Our goal is to compute the area of the region. The area can be found by integrating the difference of the two functions with respect to \(x\) and \(y\), over the region. First, note that the difference of the functions corresponds to the height between them at a given \(x\). So, we can set up the double integral as follows: $$ \text{Area} = \int\int_R dA = \int_{0}^{\pi}\int_{1-\sin x}^{1+\sin x} dy\,dx $$ In the integral above, the first integral, with limits from \(0\) to \(\pi\), is with respect to \(x\). The second integral, with limits from \(1-\sin x\) and \(1+\sin x\), is with respect to \(y\).

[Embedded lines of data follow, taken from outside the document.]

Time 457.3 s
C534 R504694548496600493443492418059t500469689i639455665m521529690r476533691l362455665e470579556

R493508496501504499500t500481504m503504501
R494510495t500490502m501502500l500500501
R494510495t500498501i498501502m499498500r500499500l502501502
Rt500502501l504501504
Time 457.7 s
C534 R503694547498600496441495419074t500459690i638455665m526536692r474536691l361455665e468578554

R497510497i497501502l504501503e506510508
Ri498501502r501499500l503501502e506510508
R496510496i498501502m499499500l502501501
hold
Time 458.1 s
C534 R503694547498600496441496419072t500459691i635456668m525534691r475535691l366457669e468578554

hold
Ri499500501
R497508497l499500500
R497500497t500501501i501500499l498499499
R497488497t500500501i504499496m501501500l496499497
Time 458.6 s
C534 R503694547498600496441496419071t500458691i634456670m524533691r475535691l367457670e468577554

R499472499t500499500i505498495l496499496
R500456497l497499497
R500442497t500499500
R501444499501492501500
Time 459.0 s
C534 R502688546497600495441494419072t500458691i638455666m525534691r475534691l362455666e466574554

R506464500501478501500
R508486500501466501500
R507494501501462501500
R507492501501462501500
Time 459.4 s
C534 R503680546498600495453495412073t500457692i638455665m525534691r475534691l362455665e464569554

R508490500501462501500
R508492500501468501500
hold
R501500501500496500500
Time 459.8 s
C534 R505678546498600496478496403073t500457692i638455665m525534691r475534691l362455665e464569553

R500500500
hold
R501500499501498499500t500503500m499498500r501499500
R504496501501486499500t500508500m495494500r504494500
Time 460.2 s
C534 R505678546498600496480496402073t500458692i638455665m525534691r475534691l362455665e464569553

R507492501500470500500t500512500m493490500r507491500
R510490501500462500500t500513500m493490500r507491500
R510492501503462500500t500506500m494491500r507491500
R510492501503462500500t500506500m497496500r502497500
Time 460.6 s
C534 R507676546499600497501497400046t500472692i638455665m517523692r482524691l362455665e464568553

Evaluate the double integral

Now, we'll evaluate the double integral: $$ \int_{0}^{\pi}\int_{1-\sin x}^{1+\sin x} dy\,dx = \int_{0}^{\pi}\left[\int_{1-\sin x}^{1+\sin x} dy\right] dx $$ First, perform the integral with respect to \(y\). For this, we'll just subtract the lower bound of the integral from the upper bound: $$ \int_{0}^{\pi}\left[(1+\sin x) - (1-\sin x)\right] dx = \int_{0}^{\pi} 2\sin x\,dx $$ Next, evaluate the integral with respect to \(x\): $$ \int_{0}^{\pi} 2\sin x\,dx = \left[-2\cos x\right]_0^{\pi} = -2\cos{\pi} + 2\cos{0} = 4 $$ So, the area of the region bounded by the given curves and interval is 4 units².

Key concepts

Area of Regions

Calculating the area of a region defined by curves is a fundamental aspect of calculus. Imagine a space enclosed by lines, like a fenced field. To find its exact area, calculus offers tools like double integrals.
This exercise requires us to find the region bounded by the curves defined by the functions \(y = 1 + \sin x\) and \(y = 1 - \sin x\) within the interval \([0, \pi]\).
### Key Steps: - **Sketch the Curves**: Begin by drawing both functions within the specified interval. - **Identify the Bounded Region**: The area of interest is between the functions on the \(x\) interval \([0, \pi]\).- **Set up the Double Integral**: We integrate the difference between the y-values of the two functions, which gives the vertical height from one curve to the other.For more complex regions, these steps remain crucial. The integration limits and function differences must always accurately reflect the enclosed area's properties.

Sine Function

The sine function, denoted as \(\sin x\), is one of the primary functions in trigonometry. It describes the vertical position (or height) relative to a circle's center, translating into oscillating behavior on a graph.
In this problem, the sine function appears as part of the bounds of the region.
### Characteristics of Sine Function: - **Periodic Nature**: The sine function repeats its values every \(2\pi\) radians. - **Symmetry**: It is an odd function, meaning \(\sin(-x) = -\sin(x)\). This symmetry simplifies understanding its behavior across intervals like \([0, \pi]\).- **Range and Domain**: For any real number \(x\), the sine value is always between \(-1\) and \(1\). Knowing these properties helps visualize how \(y = 1 + \sin x\) and \(y = 1 - \sin x\) fluctuate, thus defining the area between them smoothly.

Integral Calculus

Integral calculus is the study of integrals and their properties. It allows us to calculate areas, volumes, and other quantities using the accumulation of values. When dealing with regions bounded by curves, we often use **double integrals** to systematically determine their areas.
### How Double Integrals Work: - **Multiple Integration**: The double integral spans two dimensions, effectively capturing changes in both \(x\) and \(y\) directions. - **Nested Integrals**: As seen in the solution, it involves integrating with respect to \(y\) first and then \(x\). This allows the description of a 2D area beneath the curves. - **Application**: In our exercise, it helps calculate the area between \(y = 1 + \sin x\) and \(y = 1 - \sin x\). The bounds in these integrals determine the region between these oscillating curves.The integral effectively sums up small rectangular strips under the curve, which stretch across the interval \([0, \pi]\). That summed area gives the total area of interest, illustrating one of calculus' powers in geometric computations.